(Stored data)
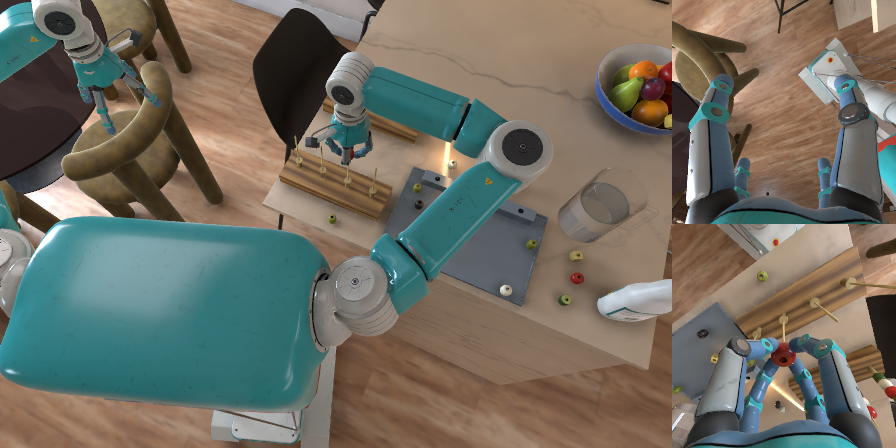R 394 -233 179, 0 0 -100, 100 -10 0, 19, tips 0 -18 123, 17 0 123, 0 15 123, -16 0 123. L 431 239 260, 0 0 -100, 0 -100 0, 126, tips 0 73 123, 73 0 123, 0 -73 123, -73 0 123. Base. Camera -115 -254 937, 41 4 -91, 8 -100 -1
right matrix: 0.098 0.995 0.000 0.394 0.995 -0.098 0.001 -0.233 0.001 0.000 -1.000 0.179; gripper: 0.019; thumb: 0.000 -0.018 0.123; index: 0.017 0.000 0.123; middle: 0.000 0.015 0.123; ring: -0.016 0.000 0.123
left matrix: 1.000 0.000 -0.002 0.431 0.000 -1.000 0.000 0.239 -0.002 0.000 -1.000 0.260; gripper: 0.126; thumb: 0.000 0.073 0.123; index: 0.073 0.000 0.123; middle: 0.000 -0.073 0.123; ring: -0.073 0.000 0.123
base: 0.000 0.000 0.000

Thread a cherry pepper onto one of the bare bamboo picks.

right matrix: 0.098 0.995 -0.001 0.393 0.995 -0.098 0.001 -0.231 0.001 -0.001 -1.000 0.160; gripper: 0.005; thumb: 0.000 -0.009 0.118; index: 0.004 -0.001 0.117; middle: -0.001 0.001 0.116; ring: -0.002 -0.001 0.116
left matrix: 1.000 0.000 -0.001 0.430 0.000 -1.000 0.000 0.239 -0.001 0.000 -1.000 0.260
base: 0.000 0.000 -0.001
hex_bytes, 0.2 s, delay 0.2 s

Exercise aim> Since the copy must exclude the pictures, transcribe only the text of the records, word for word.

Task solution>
R 394 -233 179, 0 0 -100, 100 -10 0, 19, tips 0 -18 123, 17 0 123, 0 15 123, -16 0 123. L 431 239 260, 0 0 -100, 0 -100 0, 126, tips 0 73 123, 73 0 123, 0 -73 123, -73 0 123. Base. Camera -115 -254 937, 41 4 -91, 8 -100 -1
right matrix: 0.098 0.995 0.000 0.394 0.995 -0.098 0.001 -0.233 0.001 0.000 -1.000 0.179; gripper: 0.019; thumb: 0.000 -0.018 0.123; index: 0.017 0.000 0.123; middle: 0.000 0.015 0.123; ring: -0.016 0.000 0.123
left matrix: 1.000 0.000 -0.002 0.431 0.000 -1.000 0.000 0.239 -0.002 0.000 -1.000 0.260; gripper: 0.126; thumb: 0.000 0.073 0.123; index: 0.073 0.000 0.123; middle: 0.000 -0.073 0.123; ring: -0.073 0.000 0.123
base: 0.000 0.000 0.000

Thread a cherry pepper onto one of the bare bamboo picks.

right matrix: 0.098 0.995 -0.001 0.393 0.995 -0.098 0.001 -0.231 0.001 -0.001 -1.000 0.160; gripper: 0.005; thumb: 0.000 -0.009 0.118; index: 0.004 -0.001 0.117; middle: -0.001 0.001 0.116; ring: -0.002 -0.001 0.116
left matrix: 1.000 0.000 -0.001 0.430 0.000 -1.000 0.000 0.239 -0.001 0.000 -1.000 0.260
base: 0.000 0.000 -0.001
hex_bytes, 0.2 s, delay 0.2 s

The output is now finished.